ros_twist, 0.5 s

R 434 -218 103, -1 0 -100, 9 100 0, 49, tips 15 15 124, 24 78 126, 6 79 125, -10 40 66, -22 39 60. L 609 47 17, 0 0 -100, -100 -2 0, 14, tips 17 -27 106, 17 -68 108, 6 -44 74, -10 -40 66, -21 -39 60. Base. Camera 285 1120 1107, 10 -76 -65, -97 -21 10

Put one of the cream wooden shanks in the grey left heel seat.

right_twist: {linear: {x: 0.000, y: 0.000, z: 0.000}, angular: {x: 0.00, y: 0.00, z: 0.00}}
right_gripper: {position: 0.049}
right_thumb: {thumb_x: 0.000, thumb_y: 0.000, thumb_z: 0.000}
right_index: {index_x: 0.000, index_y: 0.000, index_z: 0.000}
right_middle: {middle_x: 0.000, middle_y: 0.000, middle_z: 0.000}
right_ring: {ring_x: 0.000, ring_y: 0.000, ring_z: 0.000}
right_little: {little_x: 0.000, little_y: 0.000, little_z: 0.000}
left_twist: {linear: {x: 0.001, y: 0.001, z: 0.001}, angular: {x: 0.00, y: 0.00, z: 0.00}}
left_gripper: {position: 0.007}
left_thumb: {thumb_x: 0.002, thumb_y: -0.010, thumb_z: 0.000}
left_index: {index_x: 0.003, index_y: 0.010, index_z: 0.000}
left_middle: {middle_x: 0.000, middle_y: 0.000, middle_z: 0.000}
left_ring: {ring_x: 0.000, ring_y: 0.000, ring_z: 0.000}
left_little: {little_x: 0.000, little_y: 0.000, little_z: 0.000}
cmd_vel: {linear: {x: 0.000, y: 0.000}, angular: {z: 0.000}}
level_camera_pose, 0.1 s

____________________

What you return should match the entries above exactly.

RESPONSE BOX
ros_twist, 0.5 s

R 434 -218 103, -1 0 -100, 9 100 0, 49, tips 15 15 124, 24 78 126, 6 79 125, -10 40 66, -22 39 60. L 609 47 17, 0 0 -100, -100 -2 0, 14, tips 17 -27 106, 17 -68 108, 6 -44 74, -10 -40 66, -21 -39 60. Base. Camera 285 1120 1107, 10 -76 -65, -97 -21 10

Put one of the cream wooden shanks in the grey left heel seat.

right_twist: {linear: {x: 0.000, y: 0.000, z: 0.000}, angular: {x: 0.00, y: 0.00, z: 0.00}}
right_gripper: {position: 0.049}
right_thumb: {thumb_x: 0.000, thumb_y: 0.000, thumb_z: 0.000}
right_index: {index_x: 0.000, index_y: 0.000, index_z: 0.000}
right_middle: {middle_x: 0.000, middle_y: 0.000, middle_z: 0.000}
right_ring: {ring_x: 0.000, ring_y: 0.000, ring_z: 0.000}
right_little: {little_x: 0.000, little_y: 0.000, little_z: 0.000}
left_twist: {linear: {x: 0.001, y: 0.001, z: 0.001}, angular: {x: 0.00, y: 0.00, z: 0.00}}
left_gripper: {position: 0.007}
left_thumb: {thumb_x: 0.002, thumb_y: -0.010, thumb_z: 0.000}
left_index: {index_x: 0.003, index_y: 0.010, index_z: 0.000}
left_middle: {middle_x: 0.000, middle_y: 0.000, middle_z: 0.000}
left_ring: {ring_x: 0.000, ring_y: 0.000, ring_z: 0.000}
left_little: {little_x: 0.000, little_y: 0.000, little_z: 0.000}
cmd_vel: {linear: {x: 0.000, y: 0.000}, angular: {z: 0.000}}
level_camera_pose, 0.1 s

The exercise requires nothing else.